Still, if negative numbers are involved it's easy to "outwit" this approach. Consider three values to sum, {1, -1, 1 billionth}. The arithmetically correct sum is 1 billionth, but if my first addition involves the tiny value then my final sum will be 0. Of the 6 possible orders, only 2 are "correct" - {1, -1, 1 billionth} and {-1, 1, 1 billionth}. All 6 orders give results that are accurate at the scale of the largest-magnitude value in the input (0.0000001% out), but for 4 of them the result is inaccurate at the scale of the true solution (100% out). The particular problem you're solving will tell you whether the former is good enough or not.

In fact, you can play a lot more tricks than just adding them in sorted order. If you have lots of very small values, a middle number of middling values, and a small number of large values, then it might be most accurate to first add up all the small ones, then separately total the middling ones, add those two totals together then add the large ones. It's not at all trivial to find the most accurate combination of floating-point additions, but to cope with really bad cases you can keep a whole array of running totals at different magnitudes, add each new value to the total that best matches its magnitude, and when a running total starts to get too big for its magnitude, add it into the next total up and start a new one. Taken to its logical extreme, this process is equivalent to performing the sum in an arbitrary-precision type (so you'd do that). But given the simplistic choice of adding in ascending or descending order of magnitude, ascending is the better bet.

It does have some relation to real-world programming, since there are some cases where your calculation can go very badly wrong if you accidentally chop off a "heavy" tail consisting of a large number of values each of which is too small to individually affect the sum, or if you throw away too much precision from a lot of small values that individually only affect the last few bits of the sum. In cases where the tail is negligible anyway you probably don't care. For example if you're only adding together a small number of values in the first place and you're only using a few significant figures of the sum.
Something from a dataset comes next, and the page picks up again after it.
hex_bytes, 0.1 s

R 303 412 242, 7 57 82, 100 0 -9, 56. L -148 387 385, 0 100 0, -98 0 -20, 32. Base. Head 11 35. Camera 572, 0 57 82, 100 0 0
Floating-point arithmetic: why would order of addition matter?

Suppose you have a decimal floating-point type with three digits of precision. Not very realistic, but it makes for a simpler example.

Suppose you have three variables, a, b and c. Suppose a is 1000, b and c are both 14.

a + b would be 1014, rounded down to 1010. (a + b) + c would then be 1024, rounded down to 1020.

b + c would be 28. a + (b + c) would then be 1028, rounded up to 1030.

Why does changing the sum order returns a different result?

Maybe this question is stupid, but why does simply changing the order of the elements affects the result?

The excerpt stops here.